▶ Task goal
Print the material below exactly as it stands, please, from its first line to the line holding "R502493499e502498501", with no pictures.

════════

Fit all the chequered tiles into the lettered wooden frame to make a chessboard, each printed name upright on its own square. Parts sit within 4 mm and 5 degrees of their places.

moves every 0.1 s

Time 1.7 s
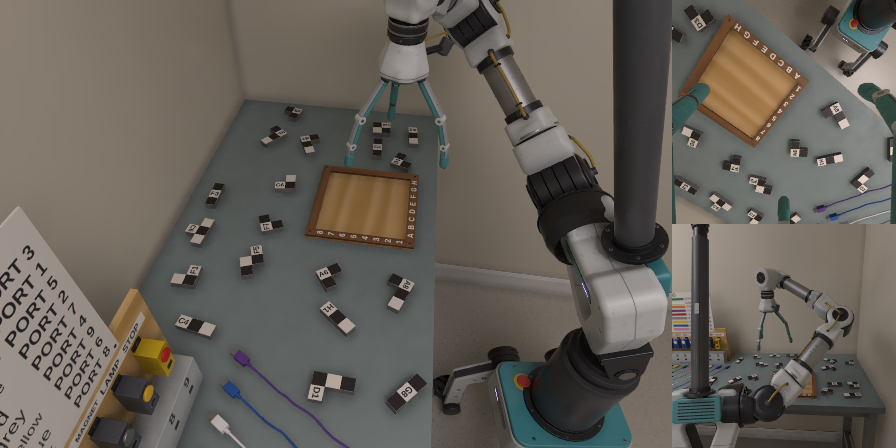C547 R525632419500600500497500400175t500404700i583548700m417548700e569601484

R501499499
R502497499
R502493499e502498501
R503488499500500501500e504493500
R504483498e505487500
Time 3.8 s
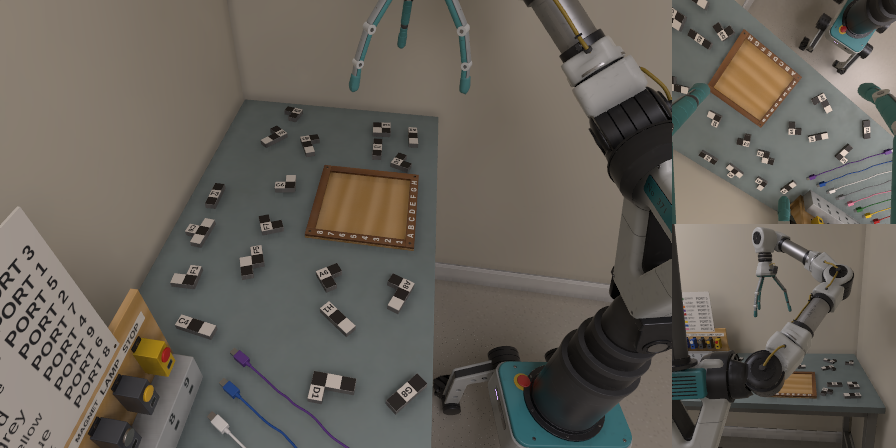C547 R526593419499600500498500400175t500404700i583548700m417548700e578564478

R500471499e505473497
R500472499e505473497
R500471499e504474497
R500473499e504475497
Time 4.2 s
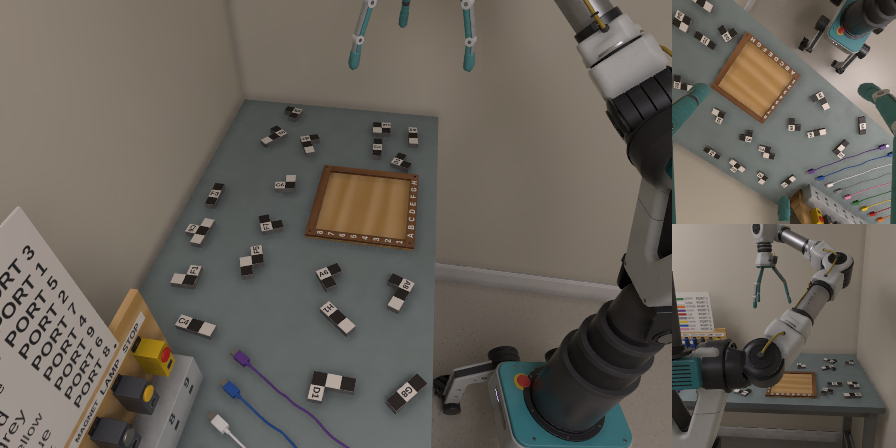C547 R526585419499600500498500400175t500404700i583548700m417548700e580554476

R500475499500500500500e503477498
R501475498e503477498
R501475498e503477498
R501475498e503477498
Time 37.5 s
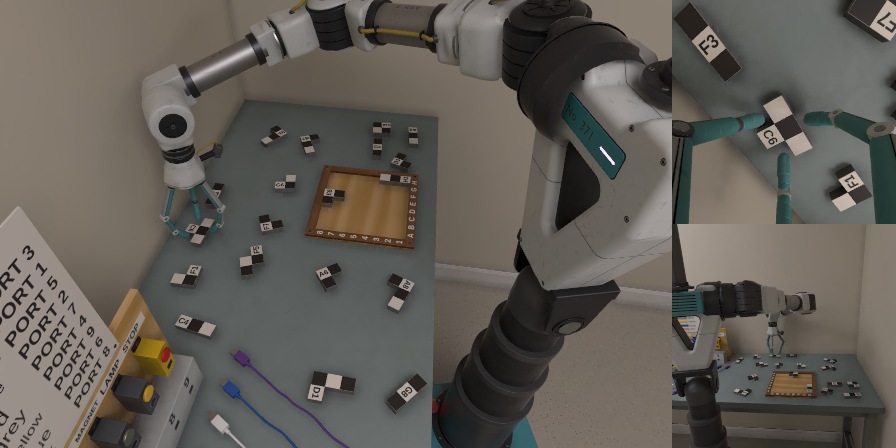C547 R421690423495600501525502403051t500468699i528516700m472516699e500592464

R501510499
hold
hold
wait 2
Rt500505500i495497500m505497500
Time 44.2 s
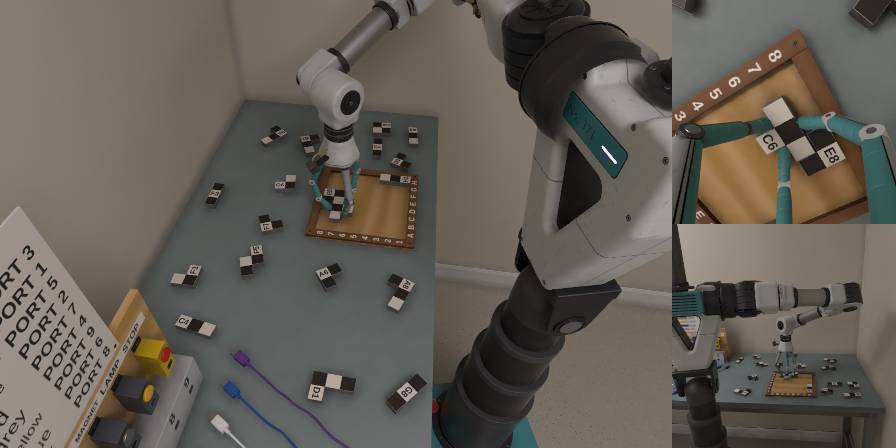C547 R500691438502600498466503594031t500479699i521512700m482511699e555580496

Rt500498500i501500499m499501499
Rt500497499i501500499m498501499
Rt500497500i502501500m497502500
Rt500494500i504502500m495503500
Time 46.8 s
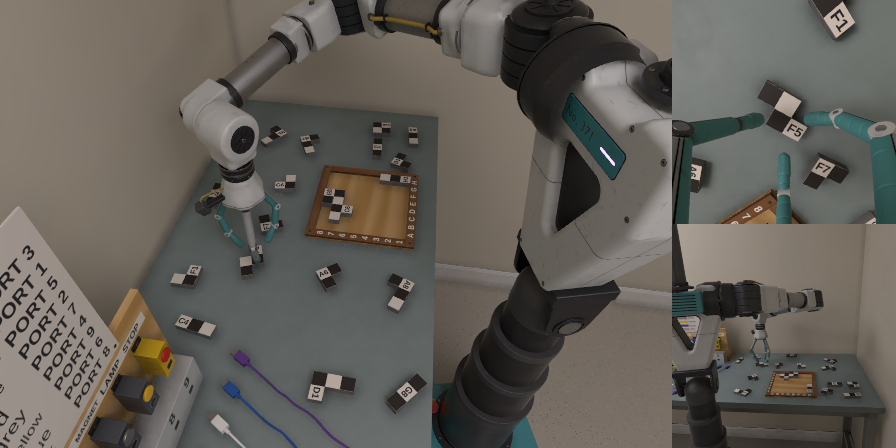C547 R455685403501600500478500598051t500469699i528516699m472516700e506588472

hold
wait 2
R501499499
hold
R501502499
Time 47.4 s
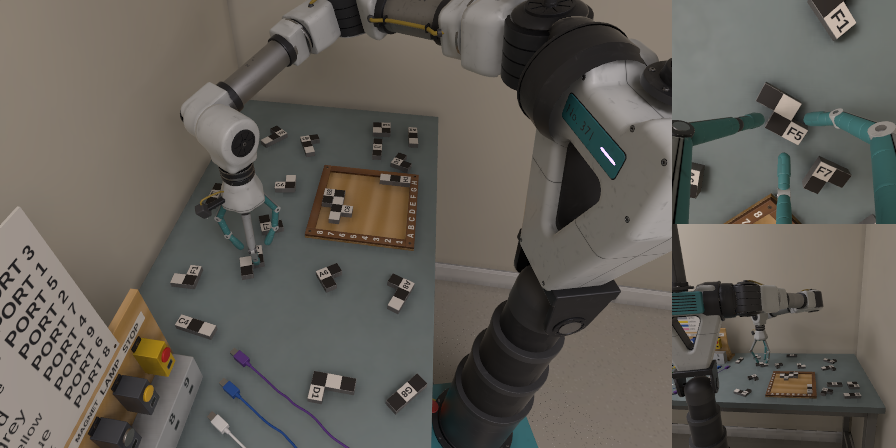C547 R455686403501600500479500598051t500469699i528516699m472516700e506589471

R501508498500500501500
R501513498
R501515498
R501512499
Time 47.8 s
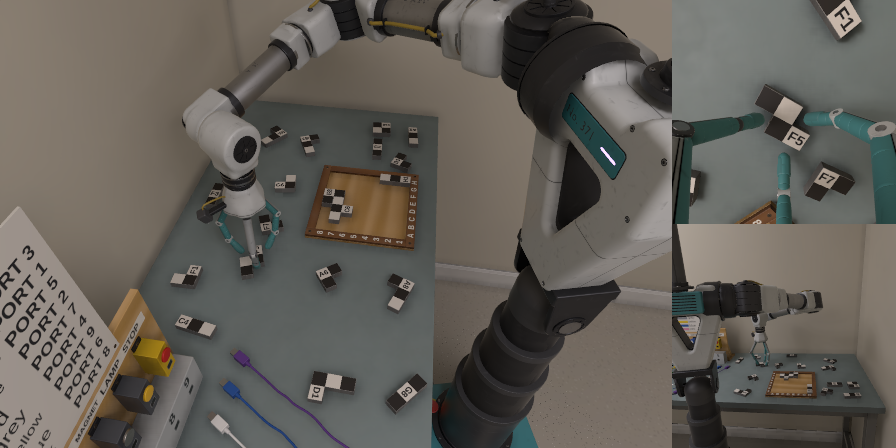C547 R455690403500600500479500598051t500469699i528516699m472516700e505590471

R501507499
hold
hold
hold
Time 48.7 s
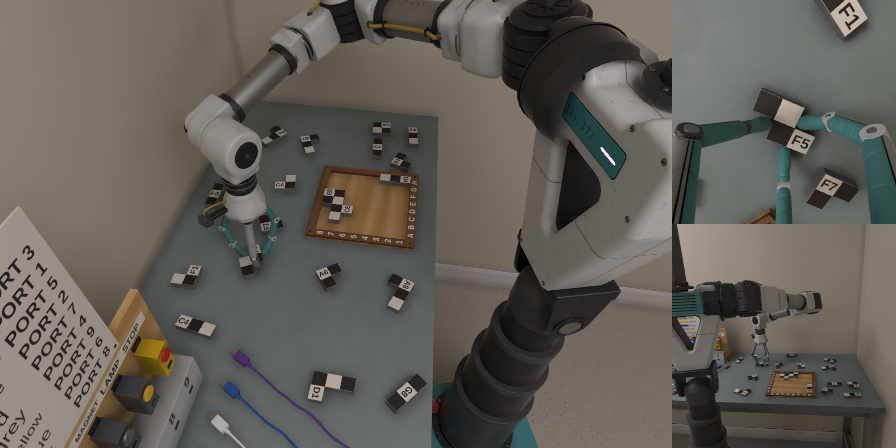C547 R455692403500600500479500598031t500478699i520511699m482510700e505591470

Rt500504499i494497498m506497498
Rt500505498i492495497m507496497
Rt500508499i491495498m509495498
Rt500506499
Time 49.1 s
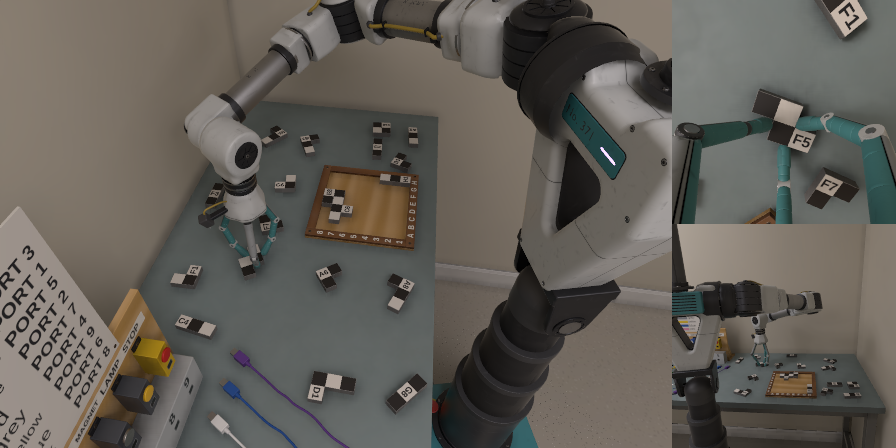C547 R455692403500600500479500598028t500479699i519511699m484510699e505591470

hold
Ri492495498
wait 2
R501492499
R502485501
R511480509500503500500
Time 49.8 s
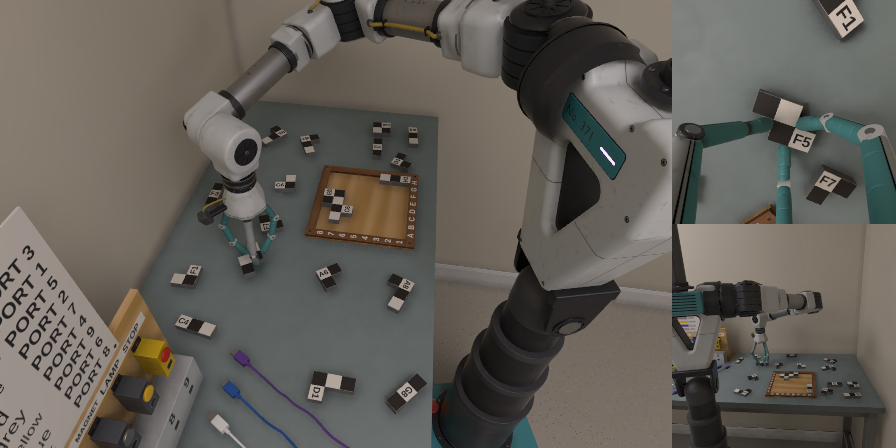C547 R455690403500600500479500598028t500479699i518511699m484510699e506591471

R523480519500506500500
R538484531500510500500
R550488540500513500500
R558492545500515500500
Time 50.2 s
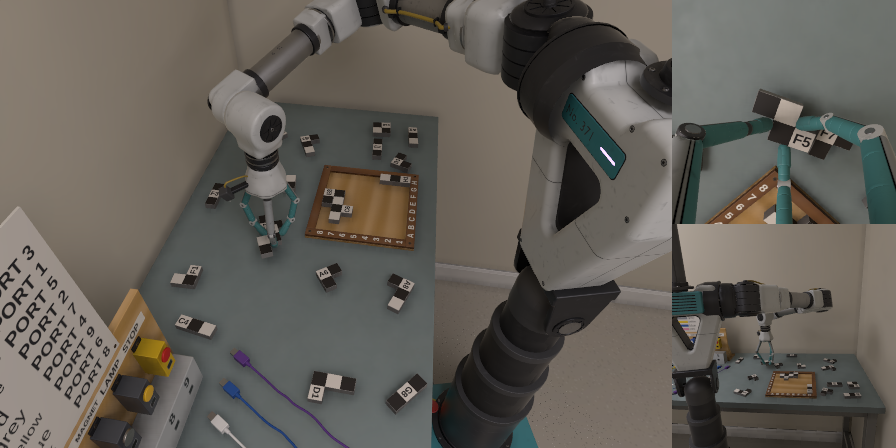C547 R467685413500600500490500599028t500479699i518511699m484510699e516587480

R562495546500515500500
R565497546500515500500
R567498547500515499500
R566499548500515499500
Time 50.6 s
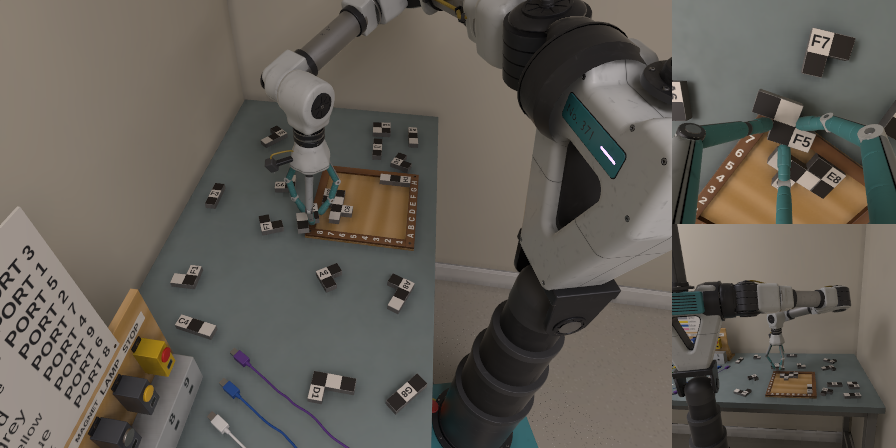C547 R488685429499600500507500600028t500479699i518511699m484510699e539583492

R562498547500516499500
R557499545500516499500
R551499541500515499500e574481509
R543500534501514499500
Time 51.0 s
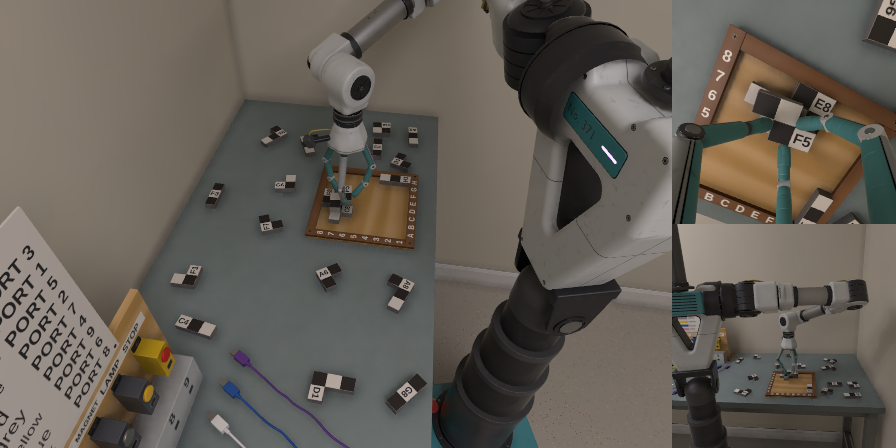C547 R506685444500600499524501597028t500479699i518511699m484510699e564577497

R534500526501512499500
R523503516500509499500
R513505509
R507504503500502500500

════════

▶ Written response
Fit all the chequered tiles into the lettered wooden frame to make a chessboard, each printed name upright on its own square. Parts sit within 4 mm and 5 degrees of their places.

moves every 0.1 s

Time 1.7 s
C547 R525632419500600500497500400175t500404700i583548700m417548700e569601484

R501499499
R502497499
R502493499e502498501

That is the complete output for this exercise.